トイレの多機能化によって清掃箇所は増えているという 画像:本書から転載
トイレの清掃も、汚物抜き取りと同じく1編成を2名で行なう。担当分けがE7系では1 ・3 ・5号車と7 ・9・11・12号車に分かれているのもまったく変わらない。
床下の汚物抜き取り作業と車内で行なうトイレ清掃は互いに影響することはないので、仕業検査線に車両が入ってくると同時にトイレ清掃もスタートする。
トイレ清掃は基本的には家庭のトイレとほとんど同じだ。トイレ内のゴミ箱や汚物入れの回収にはじまり、トイレットペーパーや便座クリーナーなど消耗品の補充、そして便器の擦り洗いに拭き上げ、鏡や扉、壁、床なども、もちろんピカピカに拭き上げる。

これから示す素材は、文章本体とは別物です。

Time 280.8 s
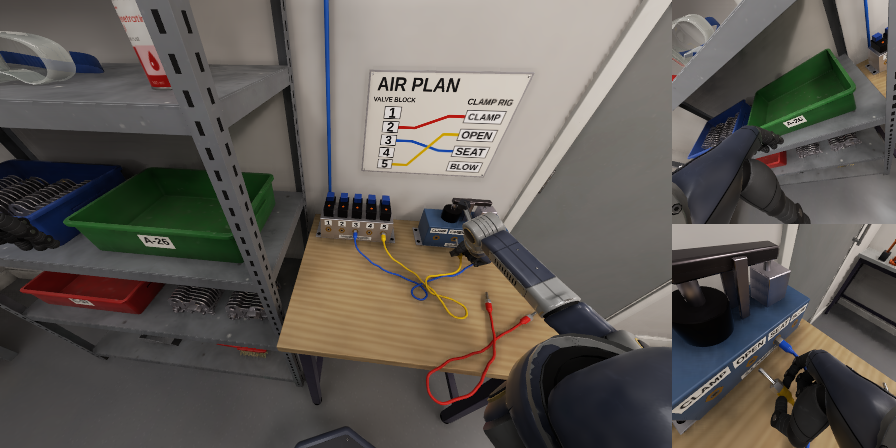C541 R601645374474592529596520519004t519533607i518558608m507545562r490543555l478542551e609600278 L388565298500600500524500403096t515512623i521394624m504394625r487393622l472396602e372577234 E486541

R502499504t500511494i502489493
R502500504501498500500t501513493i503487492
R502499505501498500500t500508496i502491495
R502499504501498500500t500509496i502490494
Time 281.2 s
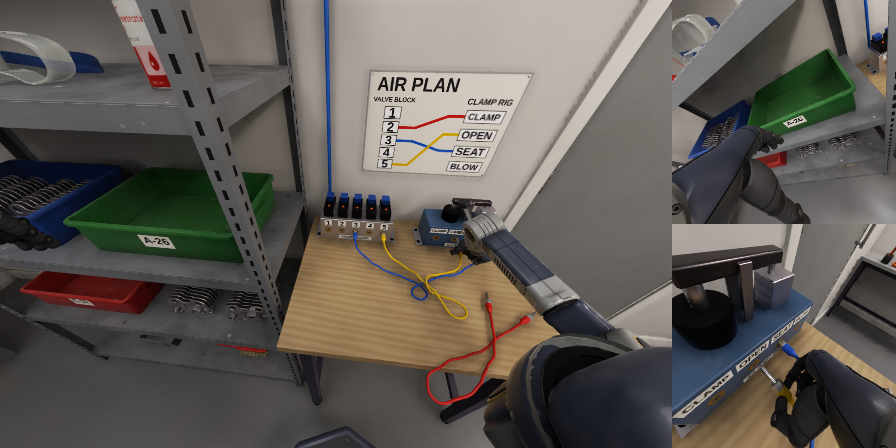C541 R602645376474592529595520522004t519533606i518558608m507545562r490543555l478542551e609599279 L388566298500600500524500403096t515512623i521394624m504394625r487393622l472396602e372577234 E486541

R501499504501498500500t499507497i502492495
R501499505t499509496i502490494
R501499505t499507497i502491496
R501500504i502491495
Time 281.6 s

女性用トイレや多機能トイレに付いているベビーベッドやベビーチェア、フィッティングボード、またオストメイトといった設備も丁寧に清掃する。洗面所では、ハンドソープの補充も作業のひとつ。小便器はどうしても床部分にオシッコが飛び散って嫌なニオイの原因になるので、奇数日には消臭剤の散布も行なっている。
と、こうして言葉にするとそれほど難しいこともなさそうだ。ただし、この新幹線のトイレ清掃にも時間制限がある。のんびり清掃するなら誰でもできそうな作業でも、小便器とふたつの洋式トイレ、洗面所のワンセットを10分ほどで終わらせなければならないのだから、なかなかハードな仕事と言っていい。

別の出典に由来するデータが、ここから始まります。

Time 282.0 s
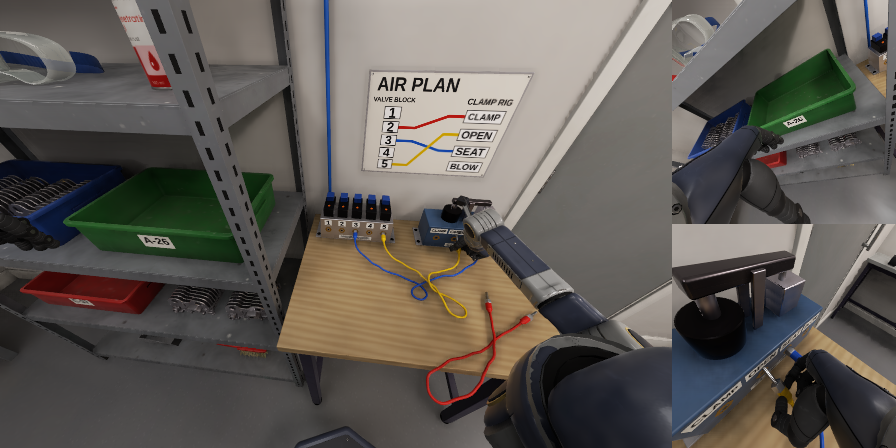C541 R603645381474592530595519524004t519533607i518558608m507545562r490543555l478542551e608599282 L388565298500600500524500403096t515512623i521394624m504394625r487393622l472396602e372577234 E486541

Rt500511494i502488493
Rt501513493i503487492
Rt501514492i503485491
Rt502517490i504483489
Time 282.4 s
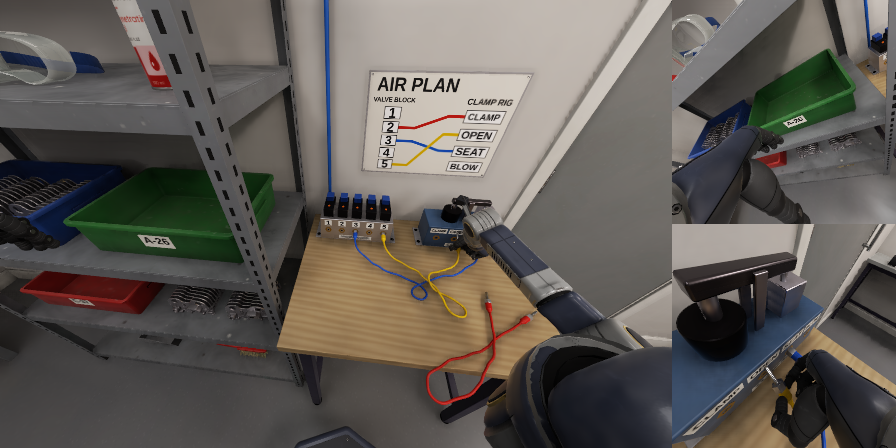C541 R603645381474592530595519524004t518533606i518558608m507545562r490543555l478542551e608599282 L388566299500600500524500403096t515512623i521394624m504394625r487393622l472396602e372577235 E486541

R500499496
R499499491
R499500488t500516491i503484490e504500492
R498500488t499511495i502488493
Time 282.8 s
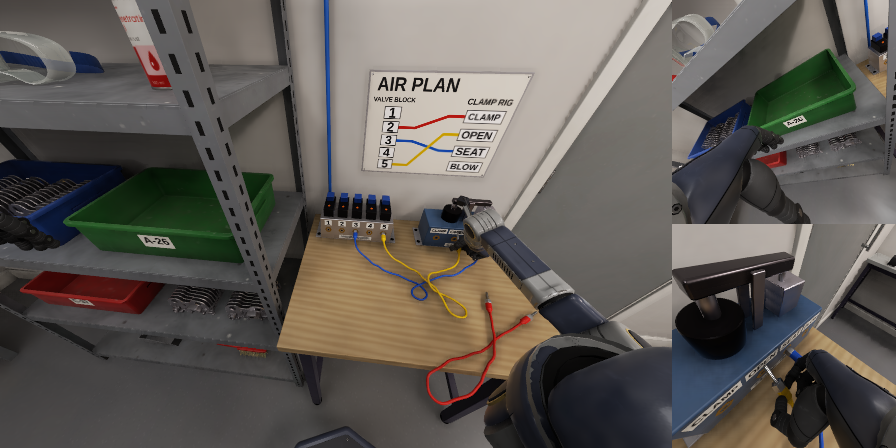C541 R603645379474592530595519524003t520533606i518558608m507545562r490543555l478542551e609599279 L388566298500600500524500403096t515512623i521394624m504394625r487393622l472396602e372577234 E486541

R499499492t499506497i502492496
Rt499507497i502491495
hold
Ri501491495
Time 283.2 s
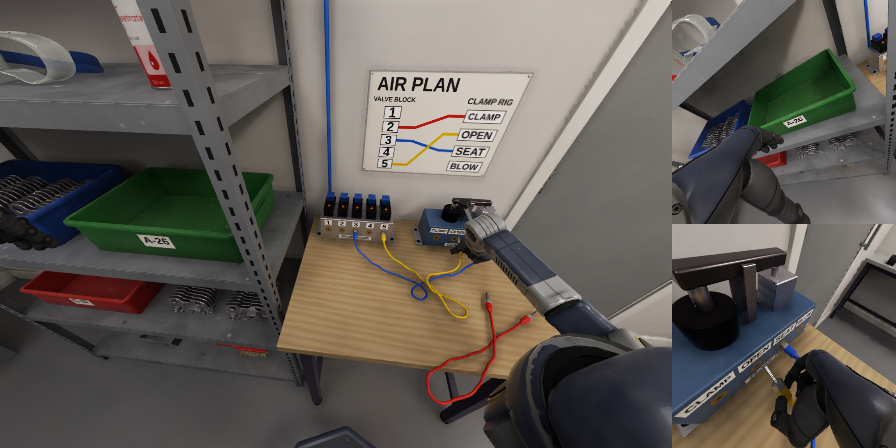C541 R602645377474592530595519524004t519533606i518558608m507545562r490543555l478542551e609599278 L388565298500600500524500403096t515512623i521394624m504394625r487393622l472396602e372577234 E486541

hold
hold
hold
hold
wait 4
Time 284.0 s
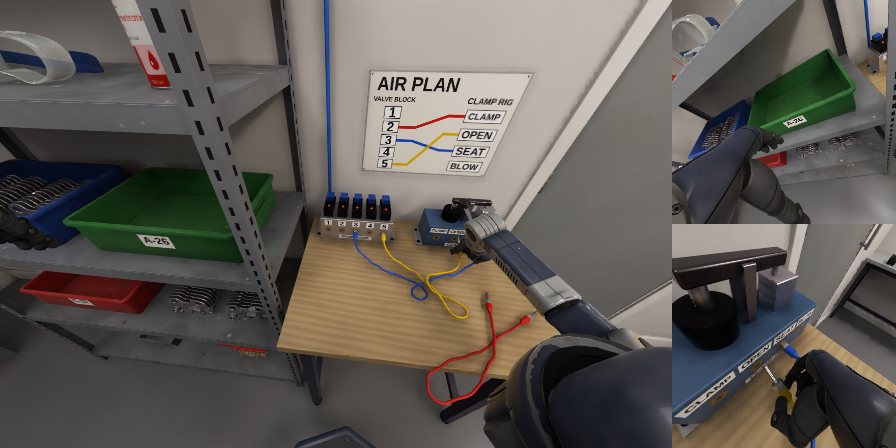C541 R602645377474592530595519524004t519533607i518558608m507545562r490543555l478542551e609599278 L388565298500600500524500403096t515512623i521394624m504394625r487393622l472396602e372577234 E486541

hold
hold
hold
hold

ベテランの作業員に話を聞くと、「拭く作業は拭く作業、補充は補充など、同じ作業をまとめて片付けていくことを意識しています」と教えてくれた。清掃用具やゴミ袋など交換する消耗品をどこに置くかといったところまで、ひとりひとりが考えて効率的な方法を見つけているという。実際、作業員たちの動きはまさに流れるようでまったくムダがない。

『 トイレと鉄道 』(鼠入昌史、交通新聞社)
「サービスセンター内には訓練用のトイレもありまして、そこで練習を重ねています。トイレ内はスペースが狭いので、体を捻ったときにどこかをぶつけて怪我をしてしまわないように、というのは注意するところです」(TESSEI担当者)
近年では多機能トイレを中心に清掃する場所が増えているという。いかに効率的に、かつ確実に清掃するかという難易度は年々高くなっていると言っていい。

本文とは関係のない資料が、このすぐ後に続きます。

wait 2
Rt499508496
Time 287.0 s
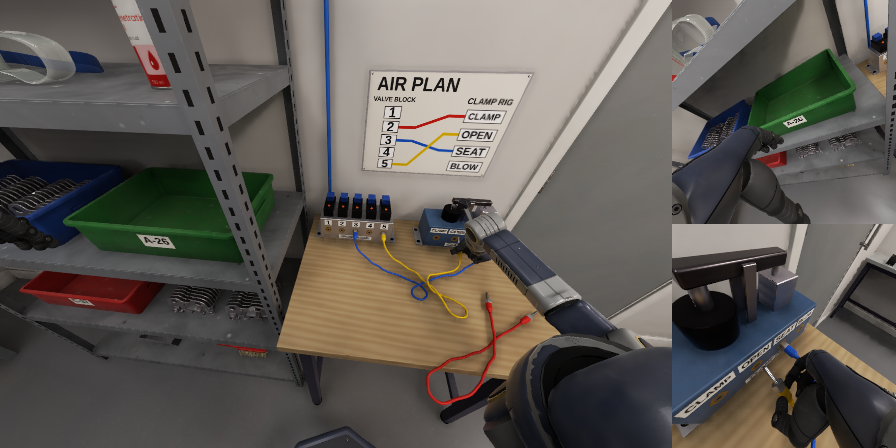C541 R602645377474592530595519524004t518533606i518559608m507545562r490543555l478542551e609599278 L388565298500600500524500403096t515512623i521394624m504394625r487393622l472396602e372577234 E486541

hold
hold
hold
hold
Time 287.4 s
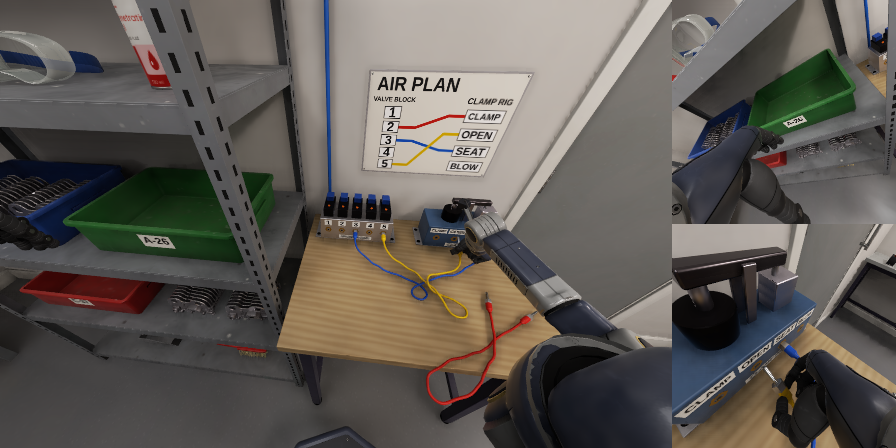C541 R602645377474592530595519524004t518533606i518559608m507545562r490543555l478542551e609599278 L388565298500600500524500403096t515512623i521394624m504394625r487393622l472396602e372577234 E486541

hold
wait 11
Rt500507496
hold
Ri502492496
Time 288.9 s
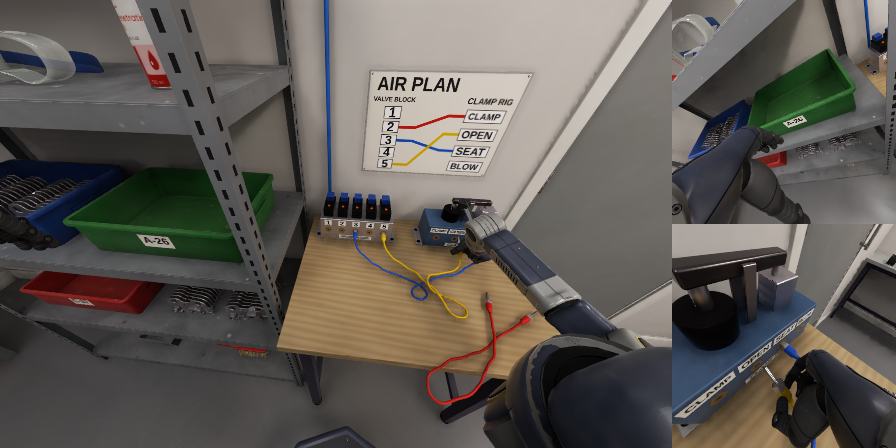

「そのために、清掃担当者の人がどの辺の汚れがヒドイのかをまとめた図を作って、これを共有、清掃の効率をあげるような工夫もしています。経験豊富なベテランもいれば、最近入ったばかりの人もいるので、チームワークで情報や経験を共有しながら、限られた時間の中でやっていますね」(TESSEI担当者)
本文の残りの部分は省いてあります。